Le soir, chez Mme Barbier, où elle a lu des Mémoires de Véron… Ai-je été trop sévère en en parlant il y a deux ou trois jours ? Quoique je ne connaisse encore que ces passages détachés, je ne le pense pas.

Qu’est-ce que les mémoires d’un homme vivant sur des vivants comme lui ? Ou il faut qu’il se mette tout le monde à dos en disant sur chacun ce qu’il y a à dire, et un pareil projet mènerait loin, ou il prendra le parti de ne dire que du bien de tous ces gens qu’il coudoie et avec lesquels il se rencontre à chaque moment. De là la fastidieuse nécessité d’appeler à son secours les anecdotes qui traînent partout, ou qui, pour lui avoir été communiquées, n’en sont pas plus intéressantes, parce que tout cela ne se tient point, en un mot que ce ne sont pas ses mémoires, c’est-à-dire ses véritables et sincères jugements sur les hommes de son temps.

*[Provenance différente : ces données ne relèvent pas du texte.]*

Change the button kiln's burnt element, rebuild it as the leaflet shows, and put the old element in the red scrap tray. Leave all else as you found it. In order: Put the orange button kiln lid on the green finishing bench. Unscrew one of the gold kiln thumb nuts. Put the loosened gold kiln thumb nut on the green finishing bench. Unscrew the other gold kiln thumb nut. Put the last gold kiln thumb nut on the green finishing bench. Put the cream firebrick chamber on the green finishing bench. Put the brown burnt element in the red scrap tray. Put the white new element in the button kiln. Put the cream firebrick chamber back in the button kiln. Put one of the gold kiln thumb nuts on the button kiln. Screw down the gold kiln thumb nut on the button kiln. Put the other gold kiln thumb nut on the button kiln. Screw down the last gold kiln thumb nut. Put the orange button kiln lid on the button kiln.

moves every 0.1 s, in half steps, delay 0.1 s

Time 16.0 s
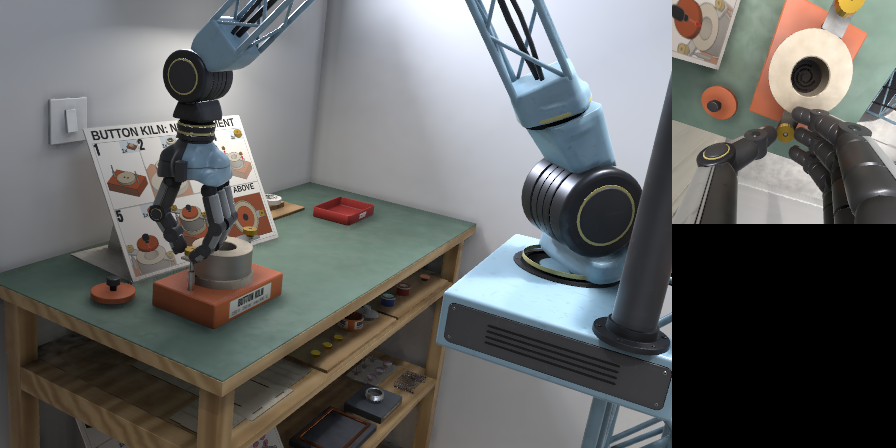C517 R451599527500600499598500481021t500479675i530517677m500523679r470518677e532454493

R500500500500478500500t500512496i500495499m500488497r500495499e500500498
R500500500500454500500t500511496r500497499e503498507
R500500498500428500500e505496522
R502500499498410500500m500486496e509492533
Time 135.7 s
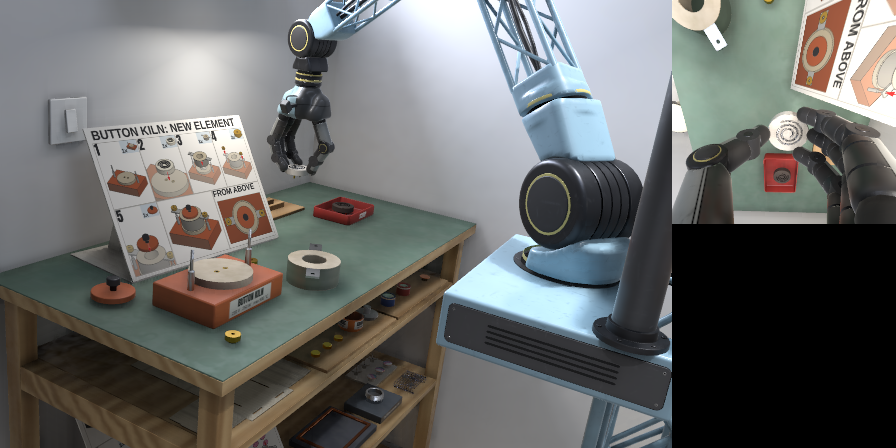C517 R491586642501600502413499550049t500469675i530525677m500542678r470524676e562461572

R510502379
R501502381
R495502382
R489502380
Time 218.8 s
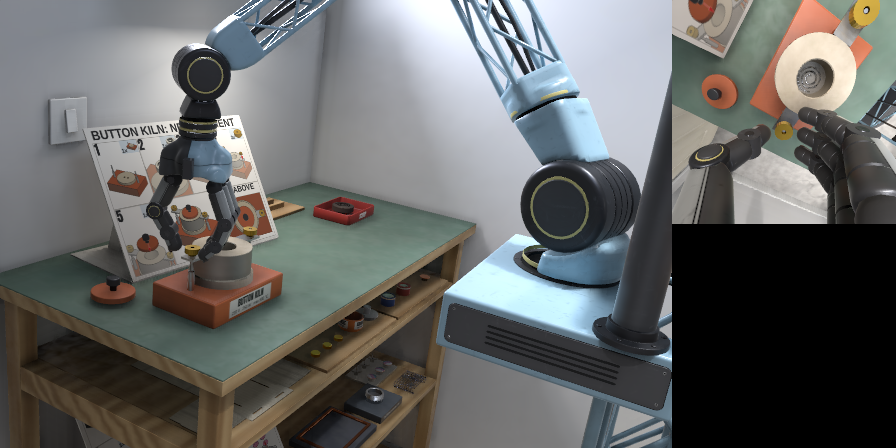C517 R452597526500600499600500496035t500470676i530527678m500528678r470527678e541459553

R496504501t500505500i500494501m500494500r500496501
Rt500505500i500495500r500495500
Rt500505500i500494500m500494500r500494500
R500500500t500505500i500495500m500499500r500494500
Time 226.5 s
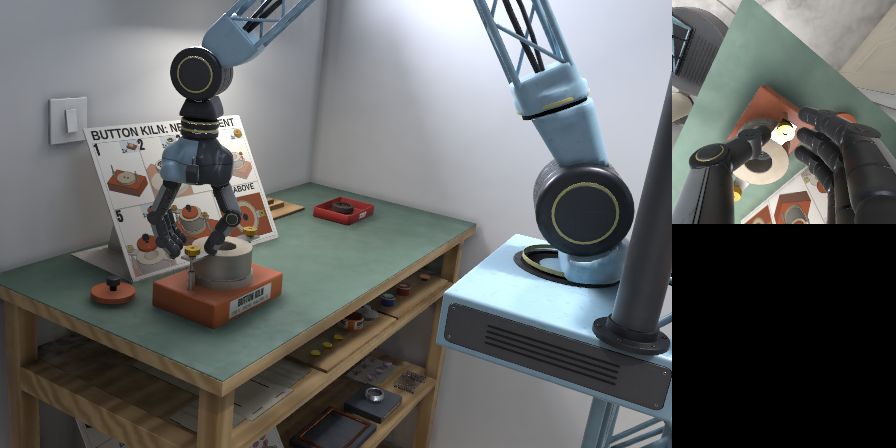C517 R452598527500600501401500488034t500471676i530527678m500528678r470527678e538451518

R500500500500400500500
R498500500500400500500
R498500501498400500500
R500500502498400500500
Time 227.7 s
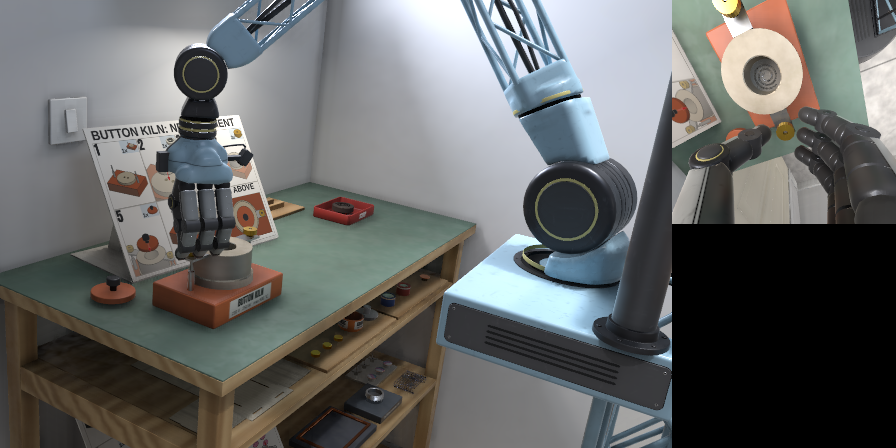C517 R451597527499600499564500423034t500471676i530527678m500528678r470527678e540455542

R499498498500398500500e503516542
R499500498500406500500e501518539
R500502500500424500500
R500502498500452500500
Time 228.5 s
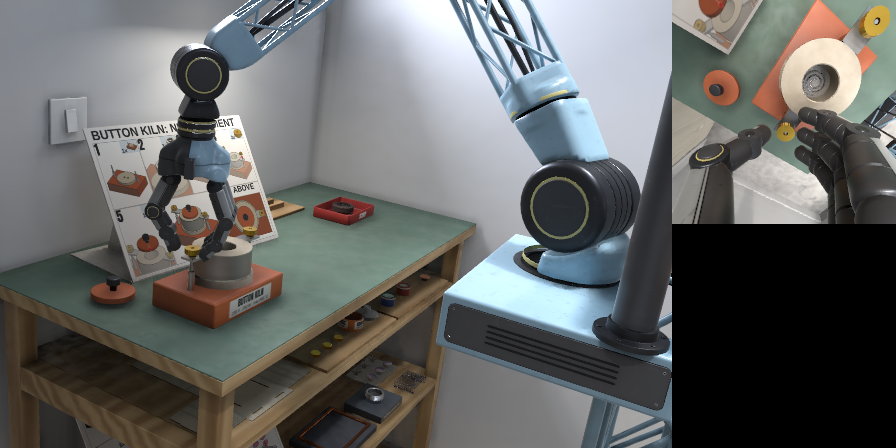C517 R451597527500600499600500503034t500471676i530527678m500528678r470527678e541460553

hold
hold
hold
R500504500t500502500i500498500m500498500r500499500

Ajoutez à cela l’absence de toute composition et la banalité du style, que Barbier admire pourtant beaucoup.

Mercredi 26 octobre. — Le Spectateur parle de ce qu’il appelle génies de premier ordre, tels que Pindare, Homère, la Bible, — confus au milieu de choses sublimes et inachevées, — Shakespeare, etc. ; puis de ceux dans lesquels il voit plus d’art, tels que Virgile, Platon, etc…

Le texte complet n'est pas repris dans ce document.